The reluctance of banks to provide loans at less than the prime interest rates means that home loans are already costing buyers more.
Banks have stopped providing interest rate concessions on new loans and in essence this means that people are paying more for their bonds than in previous years according to Rudi Botha, chief executive of bond originator, Betterbond.
He says this means that home loan rates have effectively started to rise.

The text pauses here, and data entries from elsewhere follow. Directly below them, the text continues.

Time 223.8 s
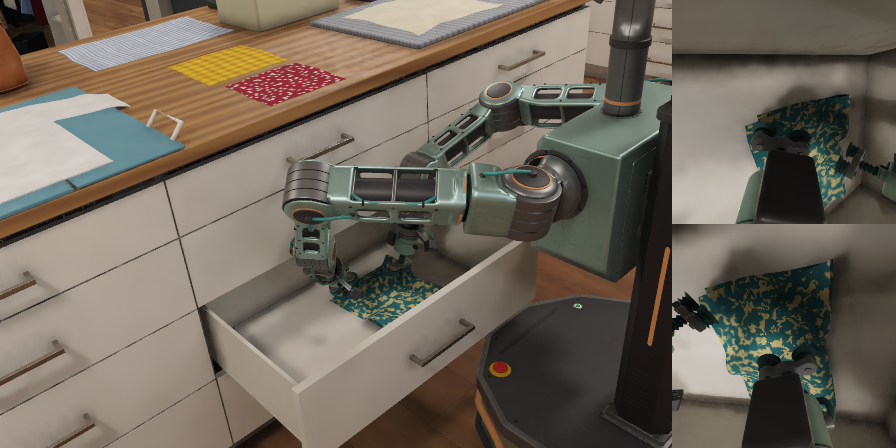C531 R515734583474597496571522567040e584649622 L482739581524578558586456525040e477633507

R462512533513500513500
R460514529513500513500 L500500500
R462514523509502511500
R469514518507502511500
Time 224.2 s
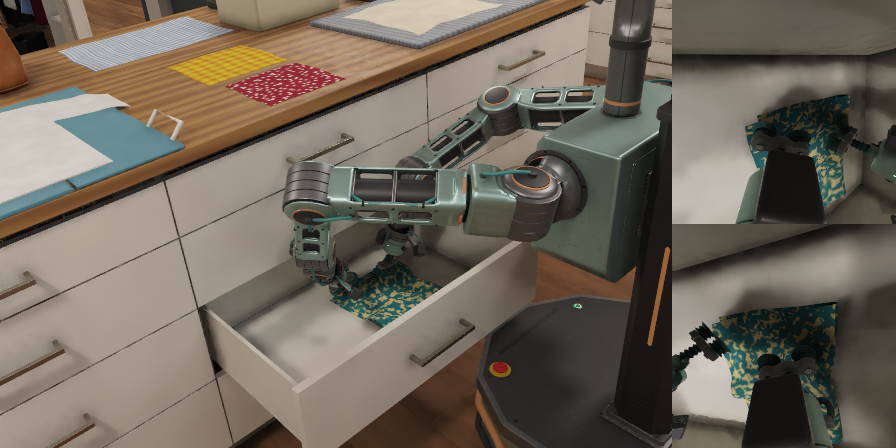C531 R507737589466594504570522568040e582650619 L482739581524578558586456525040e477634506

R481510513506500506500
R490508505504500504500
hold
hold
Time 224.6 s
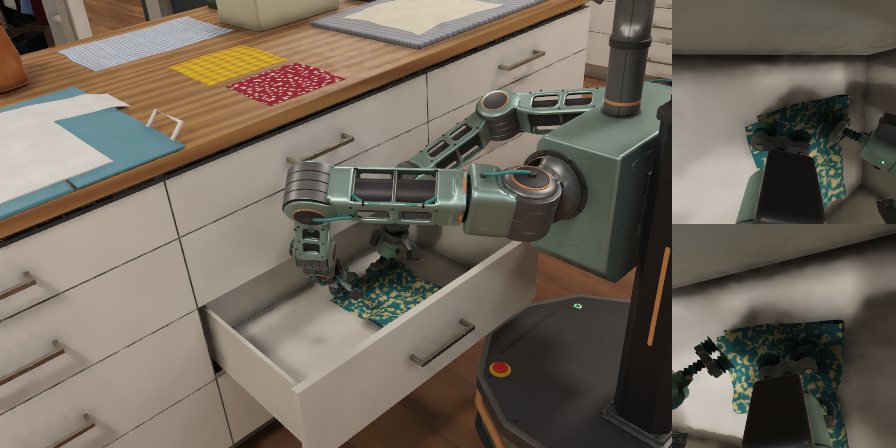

He says indications are that the South African Reserve Bank will soon hike its basic lending rate to banks, effectively pushing up the prime rate for borrowers.
He says that banks are likely to increase the cost of home loans because of the pressure on their own margins coupled with new capital ratio requirements imposed through Basel III
Botha says that as a result, his company is urging prospective buyers not to delay buying a home as they can still secure a reasonable interest rate at prices that are particularly low and this will mean significant savings over the life of the loan.
By way of example, Botha says that a home loan of R750k at 9 percent interest will mean repayments of R6 750 a month and the total interest over the 20-year term will amount to R870k. If the rate goes up by 0.5 percent the repayment will rise to R6 990 and the total interest will climb to R928k.
He suggests that people with existing home loans should approach their banks now before the interest rates go up – and negotiate a fixed interest rate with the bank for the next three to five years.
Botha concedes that bank rates on fixed term loans a fluctuating at the moment but that some banks are prepared to fix a rate at 1.25 percent above prime for a maximum of 60 months.
He says the advantage of a fixed-rate loan is that homeowners can budget with certainty even when interest rates are rising and this is particularly important for first-time buyers or for families with lower incomes.